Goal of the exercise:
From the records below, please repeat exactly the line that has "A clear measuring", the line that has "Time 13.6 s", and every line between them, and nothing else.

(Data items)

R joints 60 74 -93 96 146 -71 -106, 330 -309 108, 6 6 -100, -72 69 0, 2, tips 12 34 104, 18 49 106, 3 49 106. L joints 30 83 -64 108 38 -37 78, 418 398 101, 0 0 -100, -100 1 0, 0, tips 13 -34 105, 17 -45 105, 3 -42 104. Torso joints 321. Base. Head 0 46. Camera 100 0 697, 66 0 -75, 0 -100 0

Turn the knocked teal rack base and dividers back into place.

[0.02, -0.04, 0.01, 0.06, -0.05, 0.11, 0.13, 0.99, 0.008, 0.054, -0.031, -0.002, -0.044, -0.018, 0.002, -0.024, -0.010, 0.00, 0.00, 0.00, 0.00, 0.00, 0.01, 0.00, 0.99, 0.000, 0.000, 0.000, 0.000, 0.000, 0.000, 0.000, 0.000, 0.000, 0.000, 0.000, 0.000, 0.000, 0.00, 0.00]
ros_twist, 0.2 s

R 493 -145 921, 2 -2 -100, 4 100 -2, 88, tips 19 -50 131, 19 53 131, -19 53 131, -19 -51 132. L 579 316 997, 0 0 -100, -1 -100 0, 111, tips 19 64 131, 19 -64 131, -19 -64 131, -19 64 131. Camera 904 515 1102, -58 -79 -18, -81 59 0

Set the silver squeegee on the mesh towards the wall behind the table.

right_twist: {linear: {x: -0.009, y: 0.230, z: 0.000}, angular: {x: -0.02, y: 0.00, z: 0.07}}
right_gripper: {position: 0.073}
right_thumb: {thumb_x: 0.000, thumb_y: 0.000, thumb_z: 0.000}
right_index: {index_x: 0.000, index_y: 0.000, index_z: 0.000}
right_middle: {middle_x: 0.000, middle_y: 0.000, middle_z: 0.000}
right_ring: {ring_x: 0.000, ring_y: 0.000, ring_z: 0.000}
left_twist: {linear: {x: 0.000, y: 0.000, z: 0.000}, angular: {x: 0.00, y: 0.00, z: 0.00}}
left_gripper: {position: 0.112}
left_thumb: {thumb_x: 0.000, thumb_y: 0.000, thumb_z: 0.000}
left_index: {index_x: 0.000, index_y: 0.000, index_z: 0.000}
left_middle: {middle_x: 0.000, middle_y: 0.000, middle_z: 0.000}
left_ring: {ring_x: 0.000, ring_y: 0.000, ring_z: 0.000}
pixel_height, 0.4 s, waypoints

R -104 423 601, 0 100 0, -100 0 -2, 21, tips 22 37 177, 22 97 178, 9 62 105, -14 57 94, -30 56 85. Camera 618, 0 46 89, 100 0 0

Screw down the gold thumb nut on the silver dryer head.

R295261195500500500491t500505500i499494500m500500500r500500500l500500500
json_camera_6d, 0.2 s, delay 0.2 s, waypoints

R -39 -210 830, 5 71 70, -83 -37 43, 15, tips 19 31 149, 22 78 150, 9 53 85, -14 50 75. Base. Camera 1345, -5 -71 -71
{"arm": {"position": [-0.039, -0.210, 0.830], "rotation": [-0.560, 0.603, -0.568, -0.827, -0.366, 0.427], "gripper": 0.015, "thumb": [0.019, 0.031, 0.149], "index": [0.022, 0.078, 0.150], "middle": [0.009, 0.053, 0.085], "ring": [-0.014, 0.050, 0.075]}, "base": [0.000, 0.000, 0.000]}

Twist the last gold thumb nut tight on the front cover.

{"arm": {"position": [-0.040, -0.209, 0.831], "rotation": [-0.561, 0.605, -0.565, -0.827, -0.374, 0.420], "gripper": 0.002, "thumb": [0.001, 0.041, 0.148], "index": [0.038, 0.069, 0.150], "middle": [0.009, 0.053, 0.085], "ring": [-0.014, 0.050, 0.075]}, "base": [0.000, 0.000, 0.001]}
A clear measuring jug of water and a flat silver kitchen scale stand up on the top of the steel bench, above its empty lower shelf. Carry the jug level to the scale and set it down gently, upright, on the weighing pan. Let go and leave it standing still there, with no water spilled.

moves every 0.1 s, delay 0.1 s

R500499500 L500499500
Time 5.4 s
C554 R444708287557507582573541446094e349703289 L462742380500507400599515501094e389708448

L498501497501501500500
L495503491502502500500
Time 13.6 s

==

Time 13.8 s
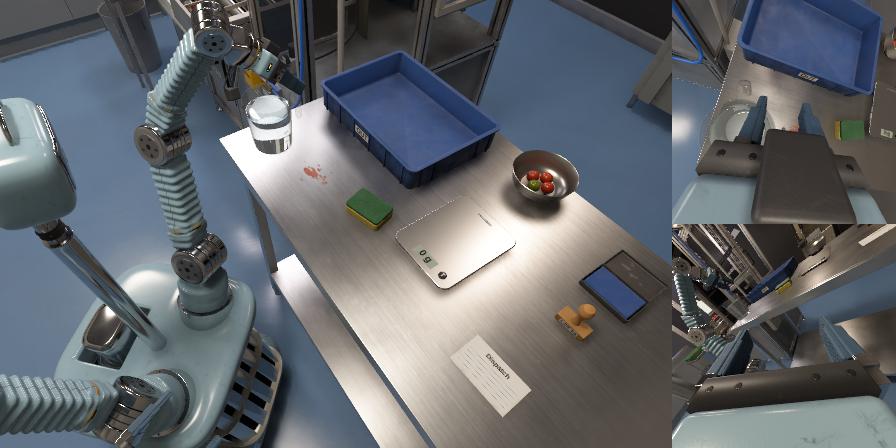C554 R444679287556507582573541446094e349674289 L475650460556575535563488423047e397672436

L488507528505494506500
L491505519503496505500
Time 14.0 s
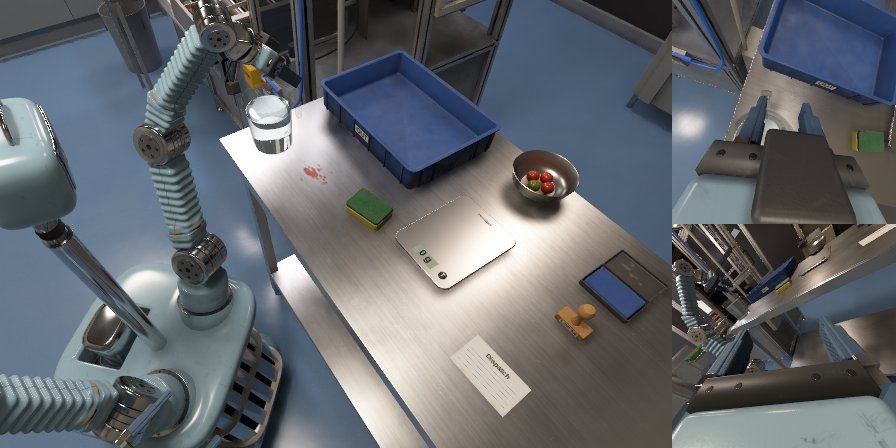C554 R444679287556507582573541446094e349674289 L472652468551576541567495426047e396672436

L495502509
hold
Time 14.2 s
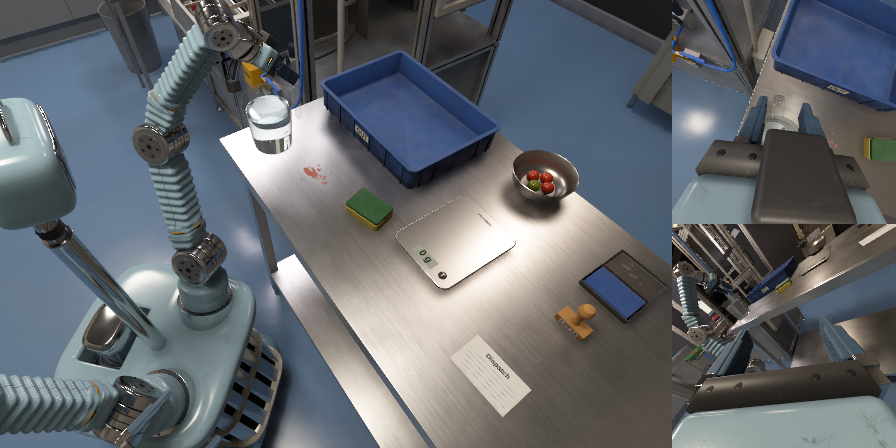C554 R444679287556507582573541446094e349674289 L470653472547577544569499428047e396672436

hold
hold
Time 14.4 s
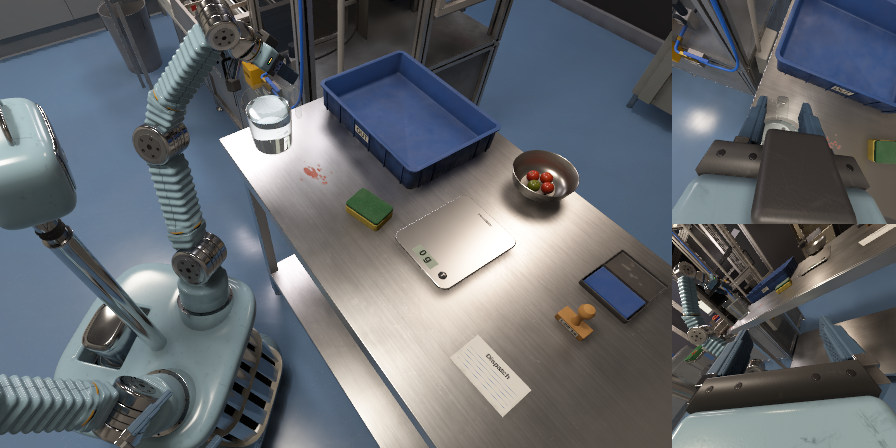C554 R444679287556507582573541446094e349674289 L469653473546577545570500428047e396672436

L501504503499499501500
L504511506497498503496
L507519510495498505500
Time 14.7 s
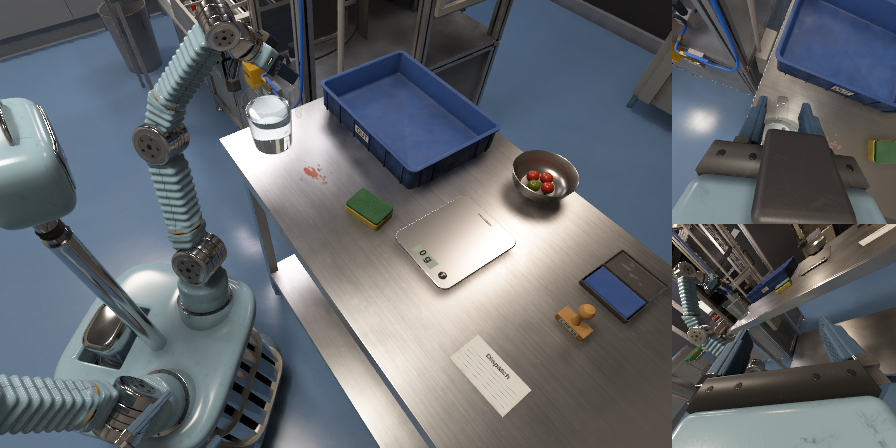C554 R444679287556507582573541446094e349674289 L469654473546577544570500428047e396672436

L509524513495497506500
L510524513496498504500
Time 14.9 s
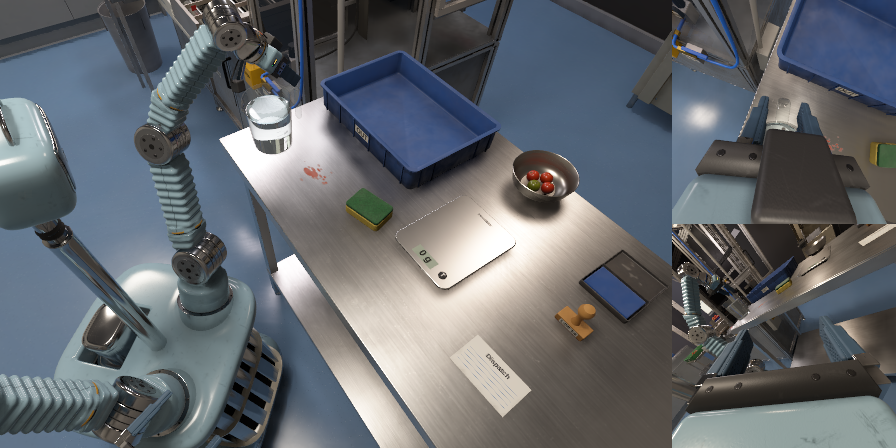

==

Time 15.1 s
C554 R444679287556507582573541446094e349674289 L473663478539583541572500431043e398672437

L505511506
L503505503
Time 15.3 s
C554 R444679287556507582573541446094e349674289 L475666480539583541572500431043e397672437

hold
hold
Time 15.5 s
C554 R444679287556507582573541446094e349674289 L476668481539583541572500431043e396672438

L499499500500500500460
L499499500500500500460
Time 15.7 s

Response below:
A clear measuring jug of water and a flat silver kitchen scale stand up on the top of the steel bench, above its empty lower shelf. Carry the jug level to the scale and set it down gently, upright, on the weighing pan. Let go and leave it standing still there, with no water spilled.

moves every 0.1 s, delay 0.1 s

R500499500 L500499500
Time 5.4 s
C554 R444708287557507582573541446094e349703289 L462742380500507400599515501094e389708448

L498501497501501500500
L495503491502502500500
Time 13.6 s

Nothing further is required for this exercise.